Author: | Wojciech Muła |
---|---|
Added on: | 2025-01-03 |
This is a follow-up text for Dividing unsigned 8-bit numbers. We checked if dividing 16-bit unsigned numbers is also feasible for SIMD instructions.
Apart from obvious path, where we use floating-point division (DIVPS), 8-bit numbers could also utilize the approximate reciprocal instruction RCPPS.
Unfortunately, for 16-bit numbers the latter instruction cannot be used directly.
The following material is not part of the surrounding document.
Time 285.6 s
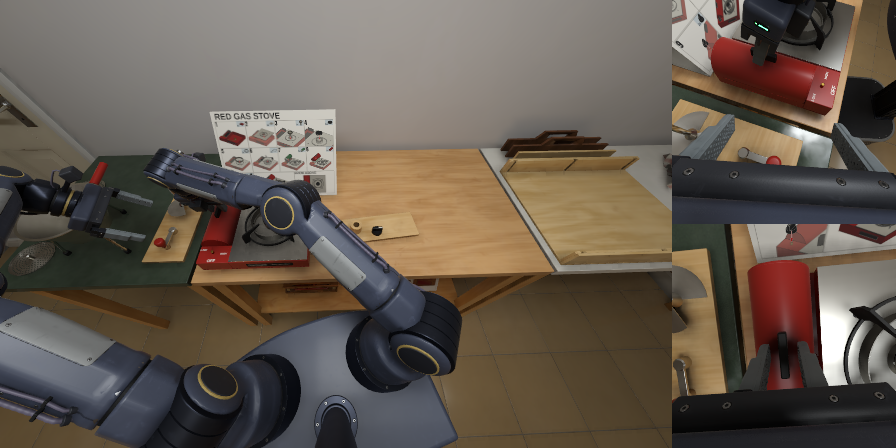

To properly divide 16-bit integers we need to perform a single step of the Newton-Raphson algorithm, which kills performance.
Summary:
All benchmark programs were compiled with -O3 -march=native options on each machine separately.
Procedure | Comments |
---|---|
scalar | plain 16-bit division |
AVX2 | division followed by integer casting with truncation (CVTTPS2DQ) |
AVX2 (x2) | the base AVX2 procedure unrolled twice |
AVX2 (x4) | the base AVX2 procedure unrolled fourfold |
AVX2 (rcp) | multiplication by approximate reciprocal followed by a single step of the Newton-Raphson algorithm |
AVX512 | division followed by integer casting with truncation (CVTTPS2DQ) |
AVX512 (x2) | the base AVX-512 procedure unrolled twice |
AVX512 (x4) | the base AVX-512 procedure unrolled fourfold |
procedure | time in cycles per byte | speed-up | ||
---|---|---|---|---|
average | best | |||
scalar | 1.783 | 1.759 | 1.0 | ████▏ |
AVX2 | 0.208 | 0.182 | 9.7 | ████████████████████████████████████████ |
AVX2 (x2) | 0.201 | 0.185 | 9.5 | ███████████████████████████████████████▎ |
AVX2 (x4) | 0.215 | 0.188 | 9.4 | ██████████████████████████████████████▋ |
AVX2 (rcp) | 0.323 | 0.302 | 5.8 | ████████████████████████ |
procedure | time in cycles per byte | speed-up | ||
---|---|---|---|---|
average | best | |||
scalar | 3.714 | 3.368 | 1.0 | ████▍ |
AVX2 | 0.507 | 0.389 | 8.7 | ██████████████████████████████████████▋ |
AVX2 (x2) | 0.477 | 0.384 | 8.8 | ███████████████████████████████████████▏ |
AVX2 (x4) | 0.518 | 0.376 | 9.0 | ████████████████████████████████████████ |
AVX2 (rcp) | 0.531 | 0.440 | 7.7 | ██████████████████████████████████▏ |
procedure | time in cycles per byte | speed-up | ||
---|---|---|---|---|
average | best | |||
scalar | 6.032 | 6.014 | 1.0 | ██▋ |
AVX2 | 0.630 | 0.628 | 9.6 | █████████████████████████▌ |
AVX2 (x2) | 0.628 | 0.626 | 9.6 | █████████████████████████▌ |
AVX2 (x4) | 0.404 | 0.401 | 15.0 | ████████████████████████████████████████ |
AVX2 (rcp) | 0.501 | 0.491 | 12.2 | ████████████████████████████████▋ |
AVX512 | 0.431 | 0.428 | 14.1 | █████████████████████████████████████▍ |
AVX512 (x4) | 0.407 | 0.405 | 14.8 | ███████████████████████████████████████▌ |
AVX512 (x2) | 0.415 | 0.413 | 14.6 | ██████████████████████████████████████▊ |
procedure | time in cycles per byte | speed-up | ||
---|---|---|---|---|
average | best | |||
scalar | 8.116 | 8.092 | 1.0 | █████▊ |
AVX2 | 1.235 | 1.212 | 6.7 | ██████████████████████████████████████▍ |
AVX2 (x2) | 1.236 | 1.219 | 6.6 | ██████████████████████████████████████▏ |
AVX2 (x4) | 1.234 | 1.210 | 6.7 | ██████████████████████████████████████▍ |
AVX2 (rcp) | 1.394 | 1.368 | 5.9 | ██████████████████████████████████ |
AVX512 | 1.197 | 1.183 | 6.8 | ███████████████████████████████████████▎ |
AVX512 (x4) | 1.196 | 1.181 | 6.9 | ███████████████████████████████████████▍ |
AVX512 (x2) | 1.185 | 1.164 | 7.0 | ████████████████████████████████████████ |
Sample implementation is available at GitHub.